Author and professor Don Whitney has created a fine list of TEN QUESTIONS to consider at the start of a new year. He writes (emphasis added):

The beginning of a new year is an ideal time to stop, look up, and get our bearings. To that end, here are some questions to ask prayerfully in the presence of God.

The value of many of these questions is not in their profundity, but in the simple fact that they bring an issue or commitment into focus. For example, just by articulating which person you most want to encourage this year is more likely to help you remember to encourage that person than if you hadn’t considered the question.

• What’s one thing you could do this year to increase your enjoyment of God?

• What’s the most humanly impossible thing you will ask God to do this year?

• What’s the single most important thing you could do to improve the quality of your family life this year?

• In which spiritual discipline do you most want to make progress this year, and what will you do about it?

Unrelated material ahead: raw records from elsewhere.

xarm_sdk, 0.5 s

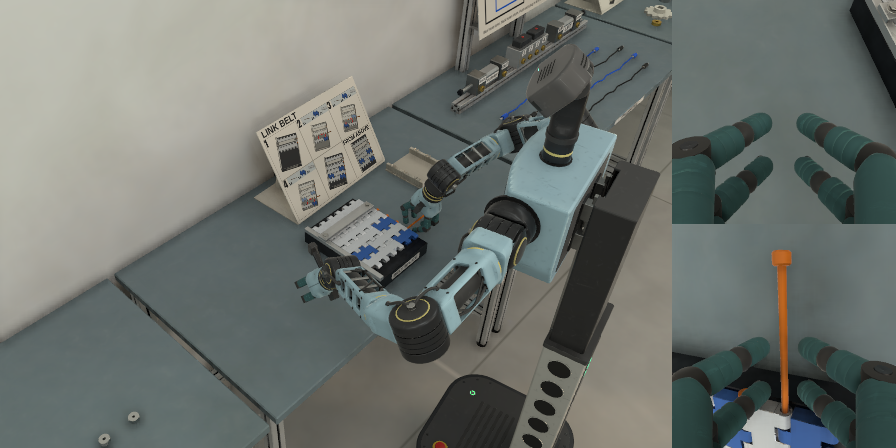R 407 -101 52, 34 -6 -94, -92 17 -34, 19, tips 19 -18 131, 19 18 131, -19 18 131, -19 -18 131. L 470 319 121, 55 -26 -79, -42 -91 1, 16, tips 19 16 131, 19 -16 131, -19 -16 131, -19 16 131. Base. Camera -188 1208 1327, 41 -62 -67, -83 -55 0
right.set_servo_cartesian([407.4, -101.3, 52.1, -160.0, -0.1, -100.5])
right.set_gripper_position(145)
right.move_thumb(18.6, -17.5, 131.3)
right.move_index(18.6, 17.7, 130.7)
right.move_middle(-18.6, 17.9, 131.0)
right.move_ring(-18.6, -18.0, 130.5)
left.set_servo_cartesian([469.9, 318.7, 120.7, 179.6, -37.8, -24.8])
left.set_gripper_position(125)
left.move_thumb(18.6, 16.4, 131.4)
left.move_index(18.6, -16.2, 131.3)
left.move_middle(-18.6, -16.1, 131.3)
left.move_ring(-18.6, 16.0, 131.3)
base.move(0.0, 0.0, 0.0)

• What is the single biggest time-waster in your life, and what will you do about it this year? (!)

• What is the most helpful new way you could strengthen your church?

• For whose salvation will you pray most fervently this year?

• What’s the most important way you will, by God’s grace, try to make this year different from last year?

• What one thing could you do to improve your prayer life this year?

• What single thing that you plan to do this year will matter most in ten years? In eternity?

I suggest you jot down your answers on paper (writing greatly aids thinking, and adds a little gravity to your answers). Then take up the list and pray over it in the days ahead — or, better yet, share it with a brother and pray with him about it…

Have a Happy & blessed New Year!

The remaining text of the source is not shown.